5) On returning pointers from functions, it is something I discourage but it isn't wrong per se. Two points to mention: always keep 1) in mind. I asked exactly what the problem was and it basically comes down to keeping track of those free() calls. As a more advanced user, there's also the allocator type to worry about.
Another point here, consider this function:
int* badfunction()
{
int x = 42;
int *y = &x;
return y;
}
This is bad, bad, bad. What happens here is that we create and return a pointer to x which only exists as long as you are in badfunction. When you return, you have an address to a variable that no longer exists because x is typically created on the stack. You'll learn more about that over time; for now, just think that the variable doesn't exist beyond its function.

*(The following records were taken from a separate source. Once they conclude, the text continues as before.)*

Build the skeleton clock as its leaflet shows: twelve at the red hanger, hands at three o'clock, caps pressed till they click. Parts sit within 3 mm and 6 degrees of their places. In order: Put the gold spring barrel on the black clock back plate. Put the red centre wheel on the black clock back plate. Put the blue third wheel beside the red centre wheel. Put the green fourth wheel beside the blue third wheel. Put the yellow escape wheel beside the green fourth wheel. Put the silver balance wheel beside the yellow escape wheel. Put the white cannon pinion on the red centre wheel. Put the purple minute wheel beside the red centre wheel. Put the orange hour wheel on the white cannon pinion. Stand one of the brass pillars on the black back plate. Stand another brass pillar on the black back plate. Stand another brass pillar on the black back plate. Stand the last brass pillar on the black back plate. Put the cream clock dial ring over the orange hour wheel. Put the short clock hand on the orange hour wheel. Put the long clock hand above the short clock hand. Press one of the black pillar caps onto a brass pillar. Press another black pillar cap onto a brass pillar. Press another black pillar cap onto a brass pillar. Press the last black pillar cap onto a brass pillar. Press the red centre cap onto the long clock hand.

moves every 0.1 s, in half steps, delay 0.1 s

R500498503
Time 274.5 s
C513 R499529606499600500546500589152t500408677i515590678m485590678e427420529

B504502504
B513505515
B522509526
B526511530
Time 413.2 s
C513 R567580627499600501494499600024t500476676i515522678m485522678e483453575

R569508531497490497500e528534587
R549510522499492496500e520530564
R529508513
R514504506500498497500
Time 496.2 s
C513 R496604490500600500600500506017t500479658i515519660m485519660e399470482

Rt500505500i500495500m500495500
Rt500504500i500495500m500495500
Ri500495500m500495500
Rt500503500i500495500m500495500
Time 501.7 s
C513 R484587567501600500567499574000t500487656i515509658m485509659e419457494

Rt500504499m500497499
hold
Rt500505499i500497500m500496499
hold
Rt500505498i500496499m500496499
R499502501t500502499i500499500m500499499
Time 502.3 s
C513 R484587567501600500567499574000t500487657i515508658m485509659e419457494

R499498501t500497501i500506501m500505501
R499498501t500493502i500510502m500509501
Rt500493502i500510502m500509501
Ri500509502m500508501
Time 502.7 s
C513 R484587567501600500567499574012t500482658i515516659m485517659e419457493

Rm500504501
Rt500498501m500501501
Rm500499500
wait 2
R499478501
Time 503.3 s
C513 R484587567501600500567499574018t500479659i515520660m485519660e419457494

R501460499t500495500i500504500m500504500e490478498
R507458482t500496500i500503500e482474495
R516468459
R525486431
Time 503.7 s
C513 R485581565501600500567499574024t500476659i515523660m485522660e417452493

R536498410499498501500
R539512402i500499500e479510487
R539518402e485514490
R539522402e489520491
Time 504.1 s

Note that int* y = malloc(... is a different case - that memory is created on the heap because of the malloc and therefore survives the end of said function.
What would I recommend as a function signature? I would actually go with shybovycha's function with a slight modification:
int findFactors(int* factors, const int N);
My changes are just personal preference. I use const so that I know something is part of the input of a function. It isn't strictly necessary with just an int, but if you're passing in pointers, remember the source memory can be modified unless you use const before it, whereon your compiler should warn you if you try to modify it. So its just habit in this case.
Second change is that I prefer output parameters on the left because I always think that way around, i.e. output = func(input).
Why can you modify function arguments when a pointer is used? Because you've passed a pointer to a variable. This is just a memory address - when we "dereference" it (access the value at that address) we can modify it. Technically speaking C is strictly pass by value. Pointers are themselves variables containing memory addresses and the contents of those variables are copied to your function. So a normal variable (say int) is just a copy of whatever you passed in. int* factors is a copy of the address in the pointer variable you pass in. By design, both the original and this copy point to the same memory, so when we dereference them we can edit that memory in both the caller and the original function.
I hope that clears a few things up.
EDIT: no reference in C (C++ feature)
Don't forget to modify numberOfFactors in the method (or remove this parameter if not useful). The signature at the beginning of your file must also match the signature of the implementation at the end (that's the error you receive).
Finally, your malloc for results is not correct. You need to do this:
int *results = malloc(input * sizeof(int));
int* ip <- pointer to a an int
int** ipp <- pointer to a pointer to an int.
int *findFactors(int, int); line says you wanna return pointer from this function (it's better to use asteriks closer to the type name: int* moo(); - this prevents misunderstandings i think).
If you wanna dynamically change function argument (which is better way than just return pointer), you should just use argument as if you have this variable already.
And the last your mistake: malloc(X) allocates X bytes, so if you want to allocate memory for some array, you should use malloc(N * sizeof(T));, where N is the size of your array and T is its type. E.g.: if you wanna have int *a, you should do this: int *a = (int*) malloc(10 * sizeof(int));.
And now here's your code, fixed (as for me):
#include <stdio.h>
#include <stdlib.h>
int findFactors(int, int*);
int main(int argc, char **argv)
{
int numToFind, *factors = 0, cnt = 0;
do
{
printf("Enter a number to find the factors of: ");
scanf("%d", &numToFind);
} while (numToFind > 100);
cnt = findFactors(numToFind, factors);
printf("%d has %d factors.\n", numToFind, cnt);
return 0;
}
int findFactors(int N, int* factors)
{
if (!factors)
factors = (int*) malloc(N * sizeof(int));
int count = 0;
for (int i = 2; i < N; i++)
{
if (N % i == 0)
{
factors[count++] = i;
printf("%d is factor number #%d\n", i, count);
}
}
return count;
}
Note: do not forget to initialize your pointers any time (as i did). If you do want to call function, passing a pointer as its argument, you must be sure it has value of 0 at least before function call. Otherwise you will get run-time error.